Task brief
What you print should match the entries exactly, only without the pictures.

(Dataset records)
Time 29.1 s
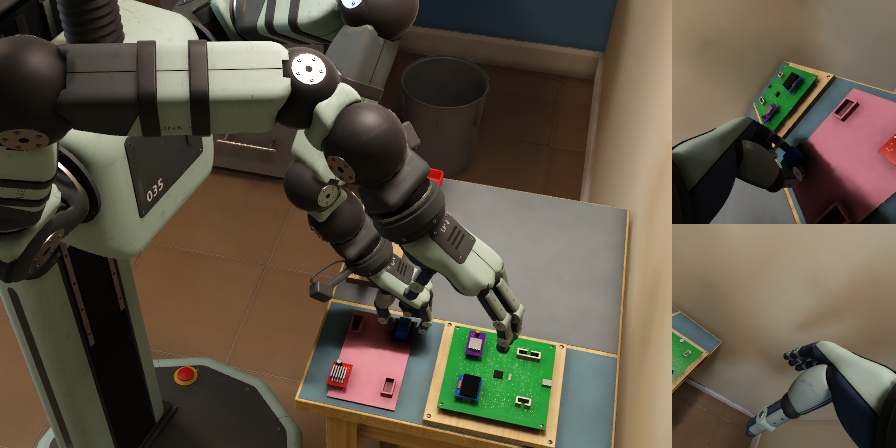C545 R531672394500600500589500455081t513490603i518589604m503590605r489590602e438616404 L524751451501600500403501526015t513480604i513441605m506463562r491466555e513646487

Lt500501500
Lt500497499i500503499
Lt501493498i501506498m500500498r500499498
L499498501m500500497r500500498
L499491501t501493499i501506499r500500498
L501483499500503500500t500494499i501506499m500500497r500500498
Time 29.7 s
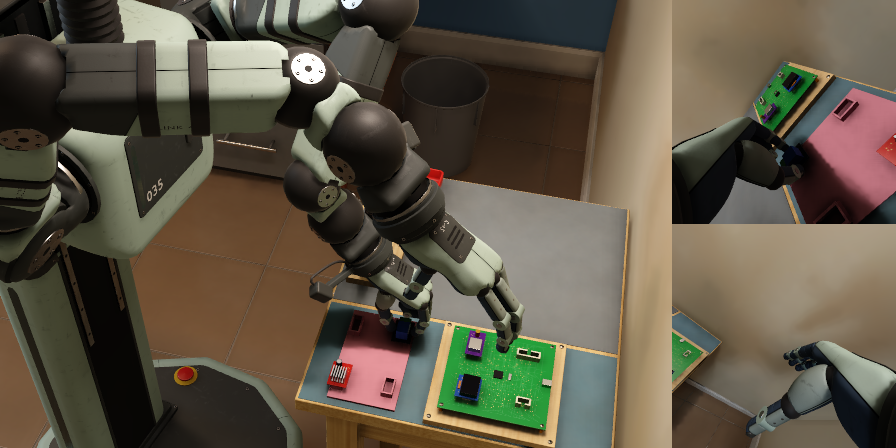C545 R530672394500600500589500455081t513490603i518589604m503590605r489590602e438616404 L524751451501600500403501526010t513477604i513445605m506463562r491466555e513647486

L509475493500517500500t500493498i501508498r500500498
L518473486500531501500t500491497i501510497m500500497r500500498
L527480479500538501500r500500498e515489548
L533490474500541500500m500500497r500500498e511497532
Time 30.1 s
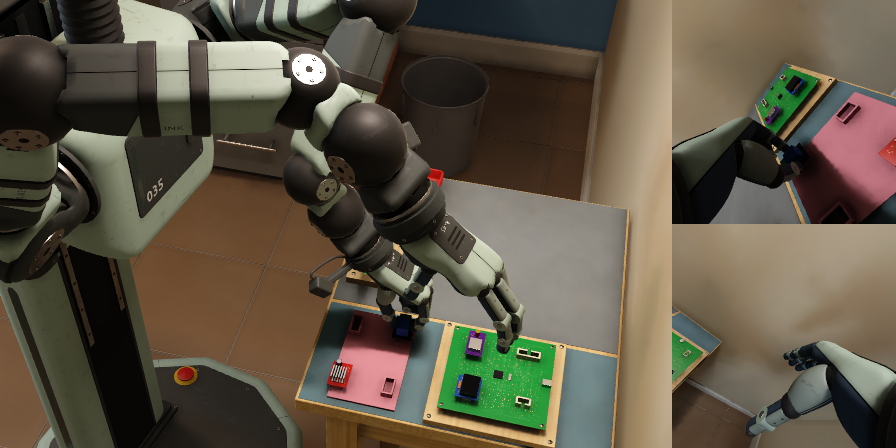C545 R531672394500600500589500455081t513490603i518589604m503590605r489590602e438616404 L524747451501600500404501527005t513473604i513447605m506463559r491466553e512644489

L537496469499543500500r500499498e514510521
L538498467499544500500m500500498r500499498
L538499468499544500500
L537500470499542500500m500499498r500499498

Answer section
Time 29.1 s
C545 R531672394500600500589500455081t513490603i518589604m503590605r489590602e438616404 L524751451501600500403501526015t513480604i513441605m506463562r491466555e513646487

Lt500501500
Lt500497499i500503499
Lt501493498i501506498m500500498r500499498
L499498501m500500497r500500498
L499491501t501493499i501506499r500500498
L501483499500503500500t500494499i501506499m500500497r500500498
Time 29.7 s
C545 R530672394500600500589500455081t513490603i518589604m503590605r489590602e438616404 L524751451501600500403501526010t513477604i513445605m506463562r491466555e513647486

L509475493500517500500t500493498i501508498r500500498
L518473486500531501500t500491497i501510497m500500497r500500498
L527480479500538501500r500500498e515489548
L533490474500541500500m500500497r500500498e511497532
Time 30.1 s
C545 R531672394500600500589500455081t513490603i518589604m503590605r489590602e438616404 L524747451501600500404501527005t513473604i513447605m506463559r491466553e512644489

L537496469499543500500r500499498e514510521
L538498467499544500500m500500498r500499498
L538499468499544500500
L537500470499542500500m500499498r500499498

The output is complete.